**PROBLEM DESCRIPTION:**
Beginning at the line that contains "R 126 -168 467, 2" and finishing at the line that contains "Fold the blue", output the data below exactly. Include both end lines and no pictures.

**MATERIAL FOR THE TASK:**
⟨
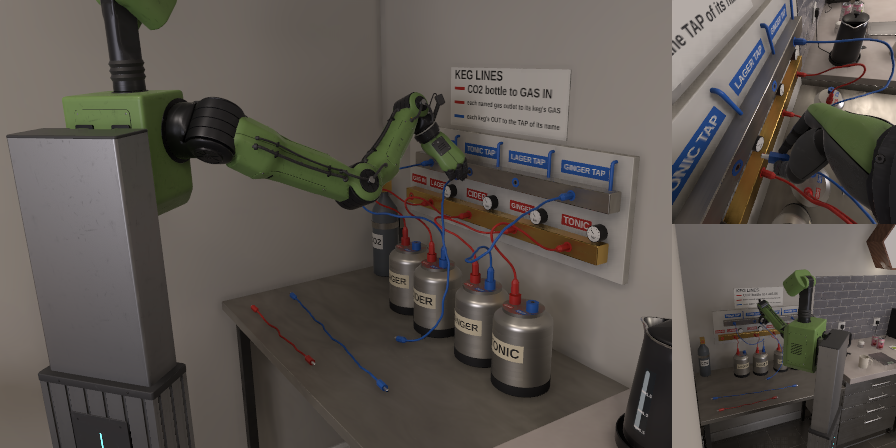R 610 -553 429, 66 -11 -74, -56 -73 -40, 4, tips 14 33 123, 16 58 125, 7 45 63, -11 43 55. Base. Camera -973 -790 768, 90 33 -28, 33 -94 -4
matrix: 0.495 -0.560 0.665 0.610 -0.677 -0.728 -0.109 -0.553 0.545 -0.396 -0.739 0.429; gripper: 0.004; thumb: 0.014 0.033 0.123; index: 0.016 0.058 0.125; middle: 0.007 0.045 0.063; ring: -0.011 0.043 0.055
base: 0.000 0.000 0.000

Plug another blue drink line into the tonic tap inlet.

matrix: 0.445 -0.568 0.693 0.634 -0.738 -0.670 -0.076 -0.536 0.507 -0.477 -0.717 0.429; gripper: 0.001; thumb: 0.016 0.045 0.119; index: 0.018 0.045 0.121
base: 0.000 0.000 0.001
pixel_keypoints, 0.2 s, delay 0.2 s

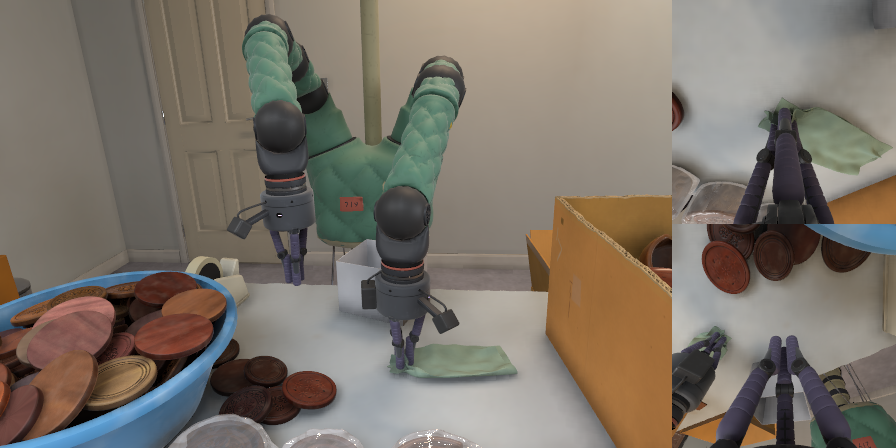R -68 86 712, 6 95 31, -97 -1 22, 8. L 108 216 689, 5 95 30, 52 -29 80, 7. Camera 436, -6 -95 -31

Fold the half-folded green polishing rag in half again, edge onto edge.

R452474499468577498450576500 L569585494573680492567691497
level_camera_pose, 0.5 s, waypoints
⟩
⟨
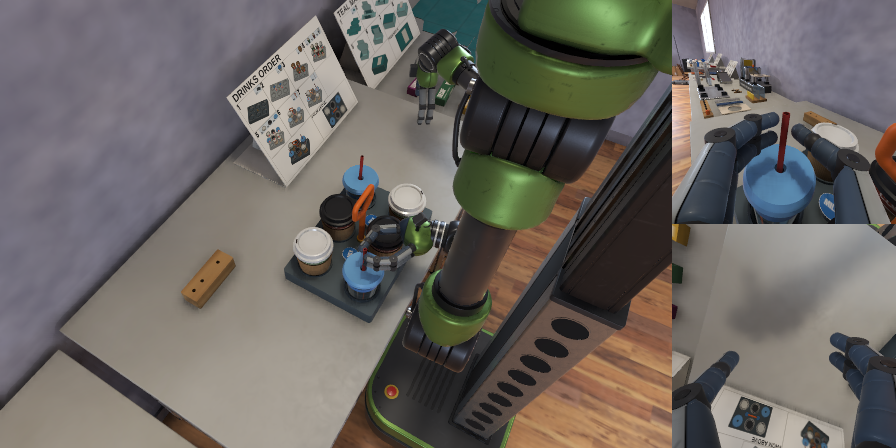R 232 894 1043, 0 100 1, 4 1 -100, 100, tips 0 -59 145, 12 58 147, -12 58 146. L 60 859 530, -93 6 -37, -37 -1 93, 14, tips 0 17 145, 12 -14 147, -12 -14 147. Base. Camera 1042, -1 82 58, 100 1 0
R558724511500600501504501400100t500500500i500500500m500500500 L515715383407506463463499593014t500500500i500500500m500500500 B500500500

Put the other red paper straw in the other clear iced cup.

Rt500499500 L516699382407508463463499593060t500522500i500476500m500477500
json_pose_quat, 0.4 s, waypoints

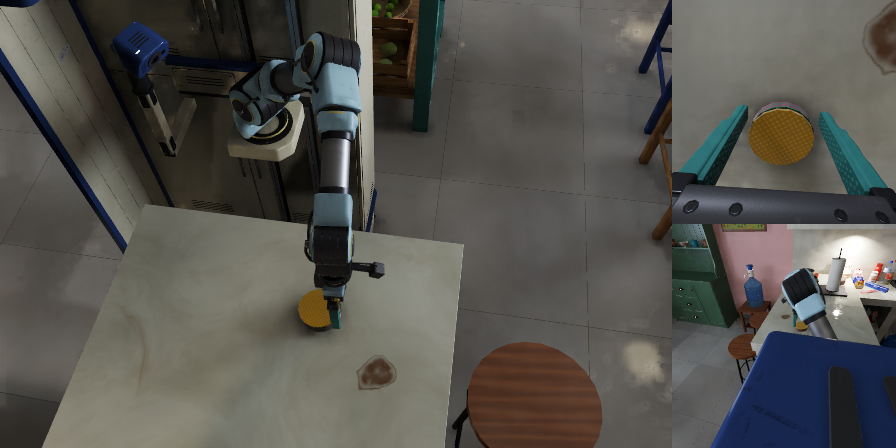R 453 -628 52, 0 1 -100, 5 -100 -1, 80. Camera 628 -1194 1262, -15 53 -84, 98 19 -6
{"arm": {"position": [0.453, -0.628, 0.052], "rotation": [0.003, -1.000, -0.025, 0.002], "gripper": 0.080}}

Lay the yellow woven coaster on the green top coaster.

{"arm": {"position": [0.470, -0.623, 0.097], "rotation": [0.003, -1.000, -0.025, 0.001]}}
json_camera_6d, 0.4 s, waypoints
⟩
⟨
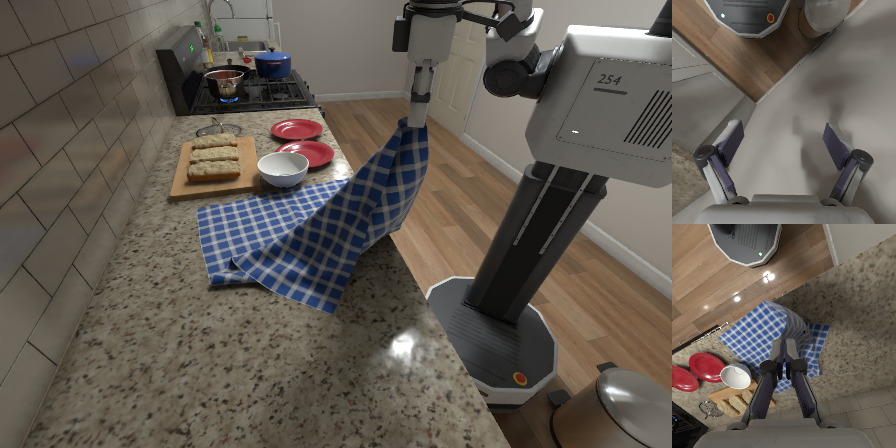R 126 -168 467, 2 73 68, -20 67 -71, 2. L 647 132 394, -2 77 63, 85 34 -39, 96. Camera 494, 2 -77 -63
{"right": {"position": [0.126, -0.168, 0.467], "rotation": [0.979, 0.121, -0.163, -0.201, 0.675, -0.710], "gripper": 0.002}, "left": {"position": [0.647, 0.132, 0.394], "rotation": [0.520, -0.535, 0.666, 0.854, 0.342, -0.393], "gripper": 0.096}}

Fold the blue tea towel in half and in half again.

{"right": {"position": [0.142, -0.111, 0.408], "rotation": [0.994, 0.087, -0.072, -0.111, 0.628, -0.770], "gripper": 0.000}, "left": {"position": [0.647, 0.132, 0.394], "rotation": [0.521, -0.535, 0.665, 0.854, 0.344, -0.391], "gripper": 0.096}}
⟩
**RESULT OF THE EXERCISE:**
R 126 -168 467, 2 73 68, -20 67 -71, 2. L 647 132 394, -2 77 63, 85 34 -39, 96. Camera 494, 2 -77 -63
{"right": {"position": [0.126, -0.168, 0.467], "rotation": [0.979, 0.121, -0.163, -0.201, 0.675, -0.710], "gripper": 0.002}, "left": {"position": [0.647, 0.132, 0.394], "rotation": [0.520, -0.535, 0.666, 0.854, 0.342, -0.393], "gripper": 0.096}}

Fold the blue tea towel in half and in half again.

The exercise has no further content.